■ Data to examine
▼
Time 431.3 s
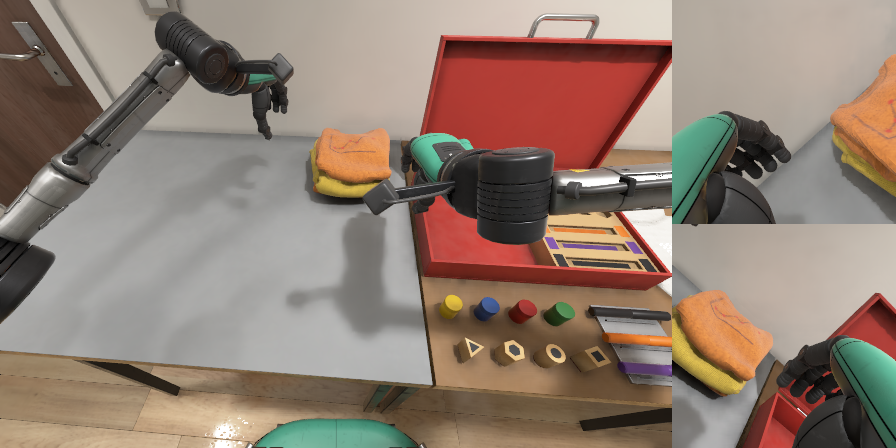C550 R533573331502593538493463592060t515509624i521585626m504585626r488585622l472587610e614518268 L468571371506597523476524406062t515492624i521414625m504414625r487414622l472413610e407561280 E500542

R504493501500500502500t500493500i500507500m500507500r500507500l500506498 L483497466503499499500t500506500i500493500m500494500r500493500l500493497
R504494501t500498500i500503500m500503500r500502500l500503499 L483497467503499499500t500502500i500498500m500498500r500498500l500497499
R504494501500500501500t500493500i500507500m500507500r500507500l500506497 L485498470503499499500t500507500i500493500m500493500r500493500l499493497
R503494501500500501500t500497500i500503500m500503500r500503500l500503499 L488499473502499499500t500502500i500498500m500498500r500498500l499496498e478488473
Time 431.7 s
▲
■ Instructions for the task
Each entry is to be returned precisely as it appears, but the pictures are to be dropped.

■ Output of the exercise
Time 431.3 s
C550 R533573331502593538493463592060t515509624i521585626m504585626r488585622l472587610e614518268 L468571371506597523476524406062t515492624i521414625m504414625r487414622l472413610e407561280 E500542

R504493501500500502500t500493500i500507500m500507500r500507500l500506498 L483497466503499499500t500506500i500493500m500494500r500493500l500493497
R504494501t500498500i500503500m500503500r500502500l500503499 L483497467503499499500t500502500i500498500m500498500r500498500l500497499
R504494501500500501500t500493500i500507500m500507500r500507500l500506497 L485498470503499499500t500507500i500493500m500493500r500493500l499493497
R503494501500500501500t500497500i500503500m500503500r500503500l500503499 L488499473502499499500t500502500i500498500m500498500r500498500l499496498e478488473
Time 431.7 s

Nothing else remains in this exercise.